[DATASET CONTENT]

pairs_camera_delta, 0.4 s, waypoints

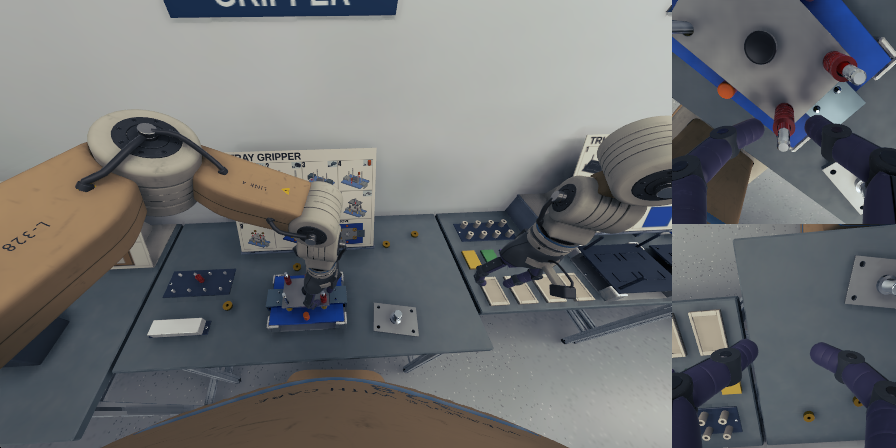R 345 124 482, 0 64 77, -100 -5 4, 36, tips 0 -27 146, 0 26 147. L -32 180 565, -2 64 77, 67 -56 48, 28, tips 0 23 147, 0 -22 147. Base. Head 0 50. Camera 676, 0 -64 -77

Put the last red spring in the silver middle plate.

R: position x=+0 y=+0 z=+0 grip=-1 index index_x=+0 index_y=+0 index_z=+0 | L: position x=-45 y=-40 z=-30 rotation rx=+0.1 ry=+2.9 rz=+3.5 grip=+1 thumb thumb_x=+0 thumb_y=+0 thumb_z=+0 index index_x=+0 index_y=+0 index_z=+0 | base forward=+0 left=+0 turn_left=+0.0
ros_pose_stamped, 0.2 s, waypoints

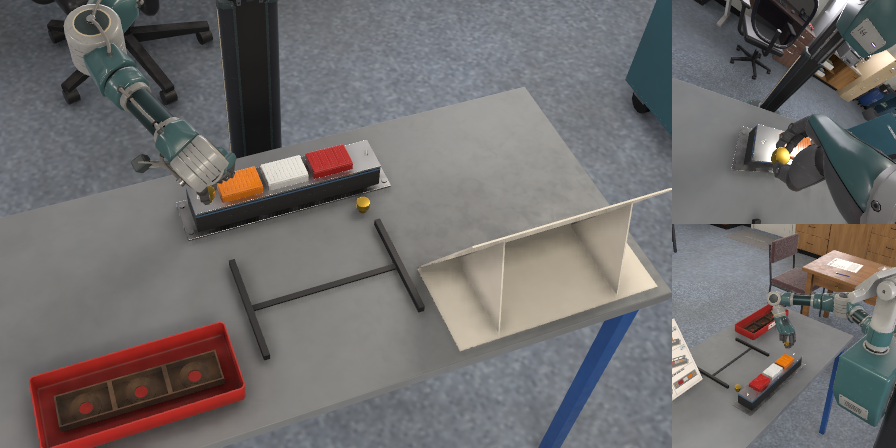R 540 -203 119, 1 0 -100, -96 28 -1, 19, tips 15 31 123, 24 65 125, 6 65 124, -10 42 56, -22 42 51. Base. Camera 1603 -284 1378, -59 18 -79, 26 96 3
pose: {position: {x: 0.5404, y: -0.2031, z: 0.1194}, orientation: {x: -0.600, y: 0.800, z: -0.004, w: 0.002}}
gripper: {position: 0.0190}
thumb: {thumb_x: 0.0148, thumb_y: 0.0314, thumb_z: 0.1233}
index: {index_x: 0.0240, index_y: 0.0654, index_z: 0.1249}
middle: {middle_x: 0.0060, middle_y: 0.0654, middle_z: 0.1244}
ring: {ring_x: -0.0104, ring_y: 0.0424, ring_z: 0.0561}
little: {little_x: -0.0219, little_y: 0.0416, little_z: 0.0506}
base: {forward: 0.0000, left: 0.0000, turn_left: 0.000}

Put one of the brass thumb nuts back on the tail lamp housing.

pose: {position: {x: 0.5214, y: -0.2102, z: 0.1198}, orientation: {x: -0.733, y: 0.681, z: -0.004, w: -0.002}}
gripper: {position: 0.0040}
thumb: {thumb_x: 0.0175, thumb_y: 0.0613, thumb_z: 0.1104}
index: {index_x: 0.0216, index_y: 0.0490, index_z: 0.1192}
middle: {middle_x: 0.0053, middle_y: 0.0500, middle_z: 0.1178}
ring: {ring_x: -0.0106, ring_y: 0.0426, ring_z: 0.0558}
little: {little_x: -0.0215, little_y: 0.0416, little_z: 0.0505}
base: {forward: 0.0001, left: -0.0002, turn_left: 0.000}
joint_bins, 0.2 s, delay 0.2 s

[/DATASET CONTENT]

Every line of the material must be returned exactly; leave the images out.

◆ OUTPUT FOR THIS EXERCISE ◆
pairs_camera_delta, 0.4 s, waypoints

R 345 124 482, 0 64 77, -100 -5 4, 36, tips 0 -27 146, 0 26 147. L -32 180 565, -2 64 77, 67 -56 48, 28, tips 0 23 147, 0 -22 147. Base. Head 0 50. Camera 676, 0 -64 -77

Put the last red spring in the silver middle plate.

R: position x=+0 y=+0 z=+0 grip=-1 index index_x=+0 index_y=+0 index_z=+0 | L: position x=-45 y=-40 z=-30 rotation rx=+0.1 ry=+2.9 rz=+3.5 grip=+1 thumb thumb_x=+0 thumb_y=+0 thumb_z=+0 index index_x=+0 index_y=+0 index_z=+0 | base forward=+0 left=+0 turn_left=+0.0
ros_pose_stamped, 0.2 s, waypoints

R 540 -203 119, 1 0 -100, -96 28 -1, 19, tips 15 31 123, 24 65 125, 6 65 124, -10 42 56, -22 42 51. Base. Camera 1603 -284 1378, -59 18 -79, 26 96 3
pose: {position: {x: 0.5404, y: -0.2031, z: 0.1194}, orientation: {x: -0.600, y: 0.800, z: -0.004, w: 0.002}}
gripper: {position: 0.0190}
thumb: {thumb_x: 0.0148, thumb_y: 0.0314, thumb_z: 0.1233}
index: {index_x: 0.0240, index_y: 0.0654, index_z: 0.1249}
middle: {middle_x: 0.0060, middle_y: 0.0654, middle_z: 0.1244}
ring: {ring_x: -0.0104, ring_y: 0.0424, ring_z: 0.0561}
little: {little_x: -0.0219, little_y: 0.0416, little_z: 0.0506}
base: {forward: 0.0000, left: 0.0000, turn_left: 0.000}

Put one of the brass thumb nuts back on the tail lamp housing.

pose: {position: {x: 0.5214, y: -0.2102, z: 0.1198}, orientation: {x: -0.733, y: 0.681, z: -0.004, w: -0.002}}
gripper: {position: 0.0040}
thumb: {thumb_x: 0.0175, thumb_y: 0.0613, thumb_z: 0.1104}
index: {index_x: 0.0216, index_y: 0.0490, index_z: 0.1192}
middle: {middle_x: 0.0053, middle_y: 0.0500, middle_z: 0.1178}
ring: {ring_x: -0.0106, ring_y: 0.0426, ring_z: 0.0558}
little: {little_x: -0.0215, little_y: 0.0416, little_z: 0.0505}
base: {forward: 0.0001, left: -0.0002, turn_left: 0.000}
joint_bins, 0.2 s, delay 0.2 s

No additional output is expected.